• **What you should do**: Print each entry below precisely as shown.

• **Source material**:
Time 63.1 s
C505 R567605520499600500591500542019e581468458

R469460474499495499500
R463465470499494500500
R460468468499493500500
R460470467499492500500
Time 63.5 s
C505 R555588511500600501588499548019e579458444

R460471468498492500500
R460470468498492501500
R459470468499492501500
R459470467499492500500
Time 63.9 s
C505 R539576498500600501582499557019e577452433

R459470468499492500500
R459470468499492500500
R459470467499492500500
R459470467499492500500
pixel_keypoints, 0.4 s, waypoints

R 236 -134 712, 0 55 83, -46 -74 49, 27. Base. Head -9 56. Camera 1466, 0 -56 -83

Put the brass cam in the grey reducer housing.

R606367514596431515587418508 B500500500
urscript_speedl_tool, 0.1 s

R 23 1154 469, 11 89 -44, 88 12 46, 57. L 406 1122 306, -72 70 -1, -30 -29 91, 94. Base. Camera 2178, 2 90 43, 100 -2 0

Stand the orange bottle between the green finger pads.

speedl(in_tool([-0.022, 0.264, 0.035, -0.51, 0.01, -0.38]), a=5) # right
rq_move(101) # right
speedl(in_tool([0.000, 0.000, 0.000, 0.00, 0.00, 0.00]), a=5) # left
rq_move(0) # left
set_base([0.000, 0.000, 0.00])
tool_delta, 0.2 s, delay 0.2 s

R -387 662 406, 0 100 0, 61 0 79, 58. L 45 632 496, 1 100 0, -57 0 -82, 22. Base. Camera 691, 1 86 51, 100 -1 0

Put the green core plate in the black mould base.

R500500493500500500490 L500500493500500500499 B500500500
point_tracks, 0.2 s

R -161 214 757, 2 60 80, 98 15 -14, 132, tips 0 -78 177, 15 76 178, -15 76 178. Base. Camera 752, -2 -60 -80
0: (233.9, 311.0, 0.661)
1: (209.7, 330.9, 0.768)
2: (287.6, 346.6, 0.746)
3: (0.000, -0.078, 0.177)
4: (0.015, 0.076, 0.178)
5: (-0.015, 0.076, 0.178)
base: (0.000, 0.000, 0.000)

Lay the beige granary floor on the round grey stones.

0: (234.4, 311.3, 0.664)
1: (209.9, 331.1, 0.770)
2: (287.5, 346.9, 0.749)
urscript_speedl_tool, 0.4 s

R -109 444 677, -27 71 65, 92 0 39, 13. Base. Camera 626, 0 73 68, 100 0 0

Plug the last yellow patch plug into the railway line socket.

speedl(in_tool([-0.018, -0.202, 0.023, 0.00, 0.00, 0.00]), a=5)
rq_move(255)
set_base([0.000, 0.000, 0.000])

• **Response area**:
Time 63.1 s
C505 R567605520499600500591500542019e581468458

R469460474499495499500
R463465470499494500500
R460468468499493500500
R460470467499492500500
Time 63.5 s
C505 R555588511500600501588499548019e579458444

R460471468498492500500
R460470468498492501500
R459470468499492501500
R459470467499492500500
Time 63.9 s
C505 R539576498500600501582499557019e577452433

R459470468499492500500
R459470468499492500500
R459470467499492500500
R459470467499492500500
pixel_keypoints, 0.4 s, waypoints

R 236 -134 712, 0 55 83, -46 -74 49, 27. Base. Head -9 56. Camera 1466, 0 -56 -83

Put the brass cam in the grey reducer housing.

R606367514596431515587418508 B500500500
urscript_speedl_tool, 0.1 s

R 23 1154 469, 11 89 -44, 88 12 46, 57. L 406 1122 306, -72 70 -1, -30 -29 91, 94. Base. Camera 2178, 2 90 43, 100 -2 0

Stand the orange bottle between the green finger pads.

speedl(in_tool([-0.022, 0.264, 0.035, -0.51, 0.01, -0.38]), a=5) # right
rq_move(101) # right
speedl(in_tool([0.000, 0.000, 0.000, 0.00, 0.00, 0.00]), a=5) # left
rq_move(0) # left
set_base([0.000, 0.000, 0.00])
tool_delta, 0.2 s, delay 0.2 s

R -387 662 406, 0 100 0, 61 0 79, 58. L 45 632 496, 1 100 0, -57 0 -82, 22. Base. Camera 691, 1 86 51, 100 -1 0

Put the green core plate in the black mould base.

R500500493500500500490 L500500493500500500499 B500500500
point_tracks, 0.2 s

R -161 214 757, 2 60 80, 98 15 -14, 132, tips 0 -78 177, 15 76 178, -15 76 178. Base. Camera 752, -2 -60 -80
0: (233.9, 311.0, 0.661)
1: (209.7, 330.9, 0.768)
2: (287.6, 346.6, 0.746)
3: (0.000, -0.078, 0.177)
4: (0.015, 0.076, 0.178)
5: (-0.015, 0.076, 0.178)
base: (0.000, 0.000, 0.000)

Lay the beige granary floor on the round grey stones.

0: (234.4, 311.3, 0.664)
1: (209.9, 331.1, 0.770)
2: (287.5, 346.9, 0.749)
urscript_speedl_tool, 0.4 s

R -109 444 677, -27 71 65, 92 0 39, 13. Base. Camera 626, 0 73 68, 100 0 0

Plug the last yellow patch plug into the railway line socket.

speedl(in_tool([-0.018, -0.202, 0.023, 0.00, 0.00, 0.00]), a=5)
rq_move(255)
set_base([0.000, 0.000, 0.000])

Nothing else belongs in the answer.